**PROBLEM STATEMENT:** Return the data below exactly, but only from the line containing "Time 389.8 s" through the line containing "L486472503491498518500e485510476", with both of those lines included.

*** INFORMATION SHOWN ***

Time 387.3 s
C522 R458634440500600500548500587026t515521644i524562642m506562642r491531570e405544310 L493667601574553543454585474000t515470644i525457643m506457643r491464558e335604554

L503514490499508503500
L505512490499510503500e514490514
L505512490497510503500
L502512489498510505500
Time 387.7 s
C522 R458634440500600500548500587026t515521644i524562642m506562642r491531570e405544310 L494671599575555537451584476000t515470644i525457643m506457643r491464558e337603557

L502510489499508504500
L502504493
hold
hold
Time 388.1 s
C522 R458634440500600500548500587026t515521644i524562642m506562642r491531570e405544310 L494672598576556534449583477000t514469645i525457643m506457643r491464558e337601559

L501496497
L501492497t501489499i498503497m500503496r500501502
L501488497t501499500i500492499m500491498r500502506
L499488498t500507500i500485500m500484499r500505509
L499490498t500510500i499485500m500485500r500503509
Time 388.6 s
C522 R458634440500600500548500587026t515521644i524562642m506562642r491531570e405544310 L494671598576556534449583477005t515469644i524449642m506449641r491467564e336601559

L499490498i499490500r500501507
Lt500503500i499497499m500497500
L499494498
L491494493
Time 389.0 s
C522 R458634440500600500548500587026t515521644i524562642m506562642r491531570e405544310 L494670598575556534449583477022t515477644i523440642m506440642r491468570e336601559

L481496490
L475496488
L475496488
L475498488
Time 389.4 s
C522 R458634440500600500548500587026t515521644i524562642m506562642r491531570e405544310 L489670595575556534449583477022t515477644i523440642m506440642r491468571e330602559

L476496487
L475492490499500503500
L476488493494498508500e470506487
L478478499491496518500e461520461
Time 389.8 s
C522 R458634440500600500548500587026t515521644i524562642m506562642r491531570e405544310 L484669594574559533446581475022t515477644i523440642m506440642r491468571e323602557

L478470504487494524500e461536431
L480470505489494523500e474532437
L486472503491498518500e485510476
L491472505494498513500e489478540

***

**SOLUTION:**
Time 389.8 s
C522 R458634440500600500548500587026t515521644i524562642m506562642r491531570e405544310 L484669594574559533446581475022t515477644i523440642m506440642r491468571e323602557

L478470504487494524500e461536431
L480470505489494523500e474532437
L486472503491498518500e485510476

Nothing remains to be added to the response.